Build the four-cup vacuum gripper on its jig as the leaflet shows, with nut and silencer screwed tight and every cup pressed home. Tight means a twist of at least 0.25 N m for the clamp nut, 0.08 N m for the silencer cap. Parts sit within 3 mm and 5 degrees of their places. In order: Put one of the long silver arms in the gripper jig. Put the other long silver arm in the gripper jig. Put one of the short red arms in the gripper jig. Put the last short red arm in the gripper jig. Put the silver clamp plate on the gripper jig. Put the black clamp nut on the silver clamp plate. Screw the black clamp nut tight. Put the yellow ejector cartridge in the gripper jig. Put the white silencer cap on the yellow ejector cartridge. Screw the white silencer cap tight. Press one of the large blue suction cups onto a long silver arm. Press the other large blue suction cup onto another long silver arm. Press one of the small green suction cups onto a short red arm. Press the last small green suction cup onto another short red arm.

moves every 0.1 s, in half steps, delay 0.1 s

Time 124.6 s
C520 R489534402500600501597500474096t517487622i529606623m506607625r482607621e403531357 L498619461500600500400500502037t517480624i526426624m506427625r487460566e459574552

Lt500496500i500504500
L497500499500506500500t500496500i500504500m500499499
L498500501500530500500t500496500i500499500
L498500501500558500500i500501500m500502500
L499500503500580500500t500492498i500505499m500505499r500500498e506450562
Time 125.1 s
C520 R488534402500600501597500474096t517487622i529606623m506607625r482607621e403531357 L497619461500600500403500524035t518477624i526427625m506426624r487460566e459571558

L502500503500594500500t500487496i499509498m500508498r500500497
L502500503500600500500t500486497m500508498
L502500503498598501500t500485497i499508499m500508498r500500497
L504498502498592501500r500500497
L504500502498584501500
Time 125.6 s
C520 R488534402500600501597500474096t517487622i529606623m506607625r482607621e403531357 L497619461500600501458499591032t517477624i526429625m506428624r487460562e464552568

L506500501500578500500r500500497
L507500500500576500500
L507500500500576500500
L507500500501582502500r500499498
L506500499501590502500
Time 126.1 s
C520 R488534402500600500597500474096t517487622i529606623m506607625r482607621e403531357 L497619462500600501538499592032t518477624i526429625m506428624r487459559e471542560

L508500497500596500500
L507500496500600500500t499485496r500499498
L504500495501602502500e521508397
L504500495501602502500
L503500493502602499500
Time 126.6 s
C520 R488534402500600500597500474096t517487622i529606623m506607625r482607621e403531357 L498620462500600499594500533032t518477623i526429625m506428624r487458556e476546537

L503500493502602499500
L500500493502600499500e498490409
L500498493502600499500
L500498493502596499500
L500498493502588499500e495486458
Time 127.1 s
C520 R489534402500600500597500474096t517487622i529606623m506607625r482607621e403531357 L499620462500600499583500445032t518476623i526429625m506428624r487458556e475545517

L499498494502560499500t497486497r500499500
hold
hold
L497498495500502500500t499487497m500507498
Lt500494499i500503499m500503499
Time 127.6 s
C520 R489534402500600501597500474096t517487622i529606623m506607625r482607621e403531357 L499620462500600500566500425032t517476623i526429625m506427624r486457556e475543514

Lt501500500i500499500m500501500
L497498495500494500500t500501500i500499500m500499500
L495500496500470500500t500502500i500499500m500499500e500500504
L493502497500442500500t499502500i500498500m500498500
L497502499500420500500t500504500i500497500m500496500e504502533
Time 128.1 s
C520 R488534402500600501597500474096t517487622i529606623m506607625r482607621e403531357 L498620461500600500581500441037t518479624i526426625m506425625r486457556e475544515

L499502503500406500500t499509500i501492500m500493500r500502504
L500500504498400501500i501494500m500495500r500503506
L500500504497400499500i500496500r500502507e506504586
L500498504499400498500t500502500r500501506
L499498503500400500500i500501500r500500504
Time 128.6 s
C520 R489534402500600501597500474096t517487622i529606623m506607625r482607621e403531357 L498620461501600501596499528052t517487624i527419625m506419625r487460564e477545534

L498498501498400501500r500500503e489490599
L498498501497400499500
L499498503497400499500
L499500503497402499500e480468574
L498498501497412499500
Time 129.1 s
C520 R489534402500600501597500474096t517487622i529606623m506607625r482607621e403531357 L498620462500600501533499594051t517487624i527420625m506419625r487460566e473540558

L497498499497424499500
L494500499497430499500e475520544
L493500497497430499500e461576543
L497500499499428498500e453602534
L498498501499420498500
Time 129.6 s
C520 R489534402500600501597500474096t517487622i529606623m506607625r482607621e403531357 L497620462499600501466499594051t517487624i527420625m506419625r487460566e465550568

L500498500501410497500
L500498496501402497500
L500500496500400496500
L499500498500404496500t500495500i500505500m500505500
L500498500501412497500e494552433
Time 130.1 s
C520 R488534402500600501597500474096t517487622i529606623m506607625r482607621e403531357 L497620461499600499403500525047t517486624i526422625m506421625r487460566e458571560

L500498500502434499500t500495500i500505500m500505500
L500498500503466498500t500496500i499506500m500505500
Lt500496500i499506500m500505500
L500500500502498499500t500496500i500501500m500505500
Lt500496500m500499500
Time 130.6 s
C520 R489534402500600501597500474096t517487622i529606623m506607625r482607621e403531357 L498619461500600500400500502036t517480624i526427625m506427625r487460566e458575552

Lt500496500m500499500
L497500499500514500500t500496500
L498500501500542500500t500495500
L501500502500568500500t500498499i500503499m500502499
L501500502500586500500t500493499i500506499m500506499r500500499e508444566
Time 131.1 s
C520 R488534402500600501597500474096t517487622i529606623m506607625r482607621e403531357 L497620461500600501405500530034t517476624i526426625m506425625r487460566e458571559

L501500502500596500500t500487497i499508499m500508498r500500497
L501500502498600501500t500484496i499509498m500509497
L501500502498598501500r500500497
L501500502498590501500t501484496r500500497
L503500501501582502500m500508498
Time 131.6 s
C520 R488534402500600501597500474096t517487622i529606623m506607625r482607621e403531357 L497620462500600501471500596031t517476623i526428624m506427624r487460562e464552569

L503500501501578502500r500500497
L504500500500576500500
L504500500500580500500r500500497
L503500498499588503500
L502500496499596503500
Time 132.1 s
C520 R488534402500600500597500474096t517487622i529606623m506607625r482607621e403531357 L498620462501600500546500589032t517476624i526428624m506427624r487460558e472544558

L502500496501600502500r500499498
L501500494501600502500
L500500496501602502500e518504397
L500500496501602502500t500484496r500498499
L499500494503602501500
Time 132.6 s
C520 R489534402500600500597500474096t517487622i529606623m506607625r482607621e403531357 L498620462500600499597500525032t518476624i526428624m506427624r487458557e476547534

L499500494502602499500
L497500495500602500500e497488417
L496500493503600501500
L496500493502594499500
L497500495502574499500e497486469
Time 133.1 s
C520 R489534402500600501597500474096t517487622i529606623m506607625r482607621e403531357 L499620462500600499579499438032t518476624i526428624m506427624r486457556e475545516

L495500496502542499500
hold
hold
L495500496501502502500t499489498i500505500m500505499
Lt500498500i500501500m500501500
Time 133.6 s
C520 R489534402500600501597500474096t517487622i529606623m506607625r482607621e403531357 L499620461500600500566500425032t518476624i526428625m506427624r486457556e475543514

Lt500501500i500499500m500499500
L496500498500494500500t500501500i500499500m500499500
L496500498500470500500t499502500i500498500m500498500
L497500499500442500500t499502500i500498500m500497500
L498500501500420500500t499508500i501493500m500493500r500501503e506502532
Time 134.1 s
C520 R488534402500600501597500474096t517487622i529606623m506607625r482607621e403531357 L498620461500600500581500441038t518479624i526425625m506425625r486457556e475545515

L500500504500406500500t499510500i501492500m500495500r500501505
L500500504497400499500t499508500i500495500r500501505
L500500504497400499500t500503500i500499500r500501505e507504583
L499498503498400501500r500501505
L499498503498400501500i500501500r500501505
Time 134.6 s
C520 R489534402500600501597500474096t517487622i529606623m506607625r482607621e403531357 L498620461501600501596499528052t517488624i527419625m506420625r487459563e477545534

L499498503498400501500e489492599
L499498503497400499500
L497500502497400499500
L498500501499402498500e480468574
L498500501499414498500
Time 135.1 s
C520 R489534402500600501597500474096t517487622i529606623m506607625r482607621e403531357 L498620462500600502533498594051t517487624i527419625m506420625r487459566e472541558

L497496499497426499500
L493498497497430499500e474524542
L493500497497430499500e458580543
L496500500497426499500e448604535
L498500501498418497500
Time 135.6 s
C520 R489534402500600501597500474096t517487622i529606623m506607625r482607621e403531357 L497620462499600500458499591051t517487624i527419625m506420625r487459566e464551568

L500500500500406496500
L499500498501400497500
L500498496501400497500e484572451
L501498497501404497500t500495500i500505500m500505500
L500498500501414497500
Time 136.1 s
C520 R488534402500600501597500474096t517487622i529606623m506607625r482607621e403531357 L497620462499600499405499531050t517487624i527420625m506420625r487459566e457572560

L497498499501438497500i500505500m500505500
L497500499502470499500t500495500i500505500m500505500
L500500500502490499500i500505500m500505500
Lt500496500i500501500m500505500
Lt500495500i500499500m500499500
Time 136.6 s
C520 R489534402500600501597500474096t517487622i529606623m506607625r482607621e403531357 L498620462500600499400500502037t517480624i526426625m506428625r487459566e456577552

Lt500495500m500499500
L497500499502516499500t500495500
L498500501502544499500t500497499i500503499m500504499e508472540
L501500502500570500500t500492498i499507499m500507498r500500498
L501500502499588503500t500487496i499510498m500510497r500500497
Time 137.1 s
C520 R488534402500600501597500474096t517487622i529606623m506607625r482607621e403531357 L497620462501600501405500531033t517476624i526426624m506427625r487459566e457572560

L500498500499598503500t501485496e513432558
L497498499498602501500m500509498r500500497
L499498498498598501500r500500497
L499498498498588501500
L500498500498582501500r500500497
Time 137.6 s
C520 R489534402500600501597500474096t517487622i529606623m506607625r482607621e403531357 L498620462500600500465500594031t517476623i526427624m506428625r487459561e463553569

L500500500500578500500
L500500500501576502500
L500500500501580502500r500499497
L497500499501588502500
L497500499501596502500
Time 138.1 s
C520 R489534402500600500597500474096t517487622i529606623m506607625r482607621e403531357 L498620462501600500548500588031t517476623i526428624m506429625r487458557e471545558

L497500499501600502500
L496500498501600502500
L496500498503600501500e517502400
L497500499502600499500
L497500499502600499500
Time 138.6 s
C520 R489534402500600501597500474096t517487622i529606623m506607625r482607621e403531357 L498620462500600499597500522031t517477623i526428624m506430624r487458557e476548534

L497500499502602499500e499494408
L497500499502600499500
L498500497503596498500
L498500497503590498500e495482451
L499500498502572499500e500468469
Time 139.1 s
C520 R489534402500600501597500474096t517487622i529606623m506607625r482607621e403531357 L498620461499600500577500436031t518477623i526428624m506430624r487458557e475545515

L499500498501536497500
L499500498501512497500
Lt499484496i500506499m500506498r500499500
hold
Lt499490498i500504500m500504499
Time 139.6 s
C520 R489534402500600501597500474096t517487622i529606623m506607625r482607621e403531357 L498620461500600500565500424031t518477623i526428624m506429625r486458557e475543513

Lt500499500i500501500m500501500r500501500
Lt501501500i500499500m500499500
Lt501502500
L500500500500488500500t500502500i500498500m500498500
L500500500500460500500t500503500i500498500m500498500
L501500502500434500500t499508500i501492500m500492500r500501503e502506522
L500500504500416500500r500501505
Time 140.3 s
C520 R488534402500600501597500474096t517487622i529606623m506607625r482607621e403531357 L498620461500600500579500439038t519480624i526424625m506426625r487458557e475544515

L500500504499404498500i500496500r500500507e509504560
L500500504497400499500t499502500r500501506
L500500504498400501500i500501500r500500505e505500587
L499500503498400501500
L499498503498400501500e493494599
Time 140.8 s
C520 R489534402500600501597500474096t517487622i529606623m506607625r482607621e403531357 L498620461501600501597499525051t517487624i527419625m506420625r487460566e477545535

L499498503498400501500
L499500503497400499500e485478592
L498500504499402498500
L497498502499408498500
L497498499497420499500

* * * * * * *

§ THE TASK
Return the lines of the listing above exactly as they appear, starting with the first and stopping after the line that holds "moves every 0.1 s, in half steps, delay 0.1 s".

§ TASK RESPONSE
Build the four-cup vacuum gripper on its jig as the leaflet shows, with nut and silencer screwed tight and every cup pressed home. Tight means a twist of at least 0.25 N m for the clamp nut, 0.08 N m for the silencer cap. Parts sit within 3 mm and 5 degrees of their places. In order: Put one of the long silver arms in the gripper jig. Put the other long silver arm in the gripper jig. Put one of the short red arms in the gripper jig. Put the last short red arm in the gripper jig. Put the silver clamp plate on the gripper jig. Put the black clamp nut on the silver clamp plate. Screw the black clamp nut tight. Put the yellow ejector cartridge in the gripper jig. Put the white silencer cap on the yellow ejector cartridge. Screw the white silencer cap tight. Press one of the large blue suction cups onto a long silver arm. Press the other large blue suction cup onto another long silver arm. Press one of the small green suction cups onto a short red arm. Press the last small green suction cup onto another short red arm.

moves every 0.1 s, in half steps, delay 0.1 s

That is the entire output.